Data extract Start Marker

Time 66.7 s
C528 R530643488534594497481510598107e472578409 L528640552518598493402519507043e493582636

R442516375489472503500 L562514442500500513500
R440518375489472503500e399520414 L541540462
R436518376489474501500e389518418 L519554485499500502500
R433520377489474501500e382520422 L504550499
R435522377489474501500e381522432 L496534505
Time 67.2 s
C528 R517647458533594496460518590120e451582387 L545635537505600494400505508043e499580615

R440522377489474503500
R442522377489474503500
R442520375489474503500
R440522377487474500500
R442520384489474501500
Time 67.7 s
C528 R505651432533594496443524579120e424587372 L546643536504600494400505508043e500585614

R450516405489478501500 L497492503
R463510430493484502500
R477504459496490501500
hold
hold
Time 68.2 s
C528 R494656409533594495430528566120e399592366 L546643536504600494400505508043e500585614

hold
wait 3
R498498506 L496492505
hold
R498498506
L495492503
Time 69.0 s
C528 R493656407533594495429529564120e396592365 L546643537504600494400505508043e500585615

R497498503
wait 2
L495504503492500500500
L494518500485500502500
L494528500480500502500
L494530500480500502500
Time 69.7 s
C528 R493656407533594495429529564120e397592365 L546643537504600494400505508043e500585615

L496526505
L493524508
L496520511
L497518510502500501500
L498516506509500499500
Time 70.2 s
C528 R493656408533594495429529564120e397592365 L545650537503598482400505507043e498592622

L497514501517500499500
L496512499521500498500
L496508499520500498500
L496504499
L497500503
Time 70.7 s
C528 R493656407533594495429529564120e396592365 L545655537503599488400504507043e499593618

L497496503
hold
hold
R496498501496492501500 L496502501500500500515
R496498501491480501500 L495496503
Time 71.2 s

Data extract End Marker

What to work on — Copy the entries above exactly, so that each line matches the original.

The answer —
Time 66.7 s
C528 R530643488534594497481510598107e472578409 L528640552518598493402519507043e493582636

R442516375489472503500 L562514442500500513500
R440518375489472503500e399520414 L541540462
R436518376489474501500e389518418 L519554485499500502500
R433520377489474501500e382520422 L504550499
R435522377489474501500e381522432 L496534505
Time 67.2 s
C528 R517647458533594496460518590120e451582387 L545635537505600494400505508043e499580615

R440522377489474503500
R442522377489474503500
R442520375489474503500
R440522377487474500500
R442520384489474501500
Time 67.7 s
C528 R505651432533594496443524579120e424587372 L546643536504600494400505508043e500585614

R450516405489478501500 L497492503
R463510430493484502500
R477504459496490501500
hold
hold
Time 68.2 s
C528 R494656409533594495430528566120e399592366 L546643536504600494400505508043e500585614

hold
wait 3
R498498506 L496492505
hold
R498498506
L495492503
Time 69.0 s
C528 R493656407533594495429529564120e396592365 L546643537504600494400505508043e500585615

R497498503
wait 2
L495504503492500500500
L494518500485500502500
L494528500480500502500
L494530500480500502500
Time 69.7 s
C528 R493656407533594495429529564120e397592365 L546643537504600494400505508043e500585615

L496526505
L493524508
L496520511
L497518510502500501500
L498516506509500499500
Time 70.2 s
C528 R493656408533594495429529564120e397592365 L545650537503598482400505507043e498592622

L497514501517500499500
L496512499521500498500
L496508499520500498500
L496504499
L497500503
Time 70.7 s
C528 R493656407533594495429529564120e396592365 L545655537503599488400504507043e499593618

L497496503
hold
hold
R496498501496492501500 L496502501500500500515
R496498501491480501500 L495496503
Time 71.2 s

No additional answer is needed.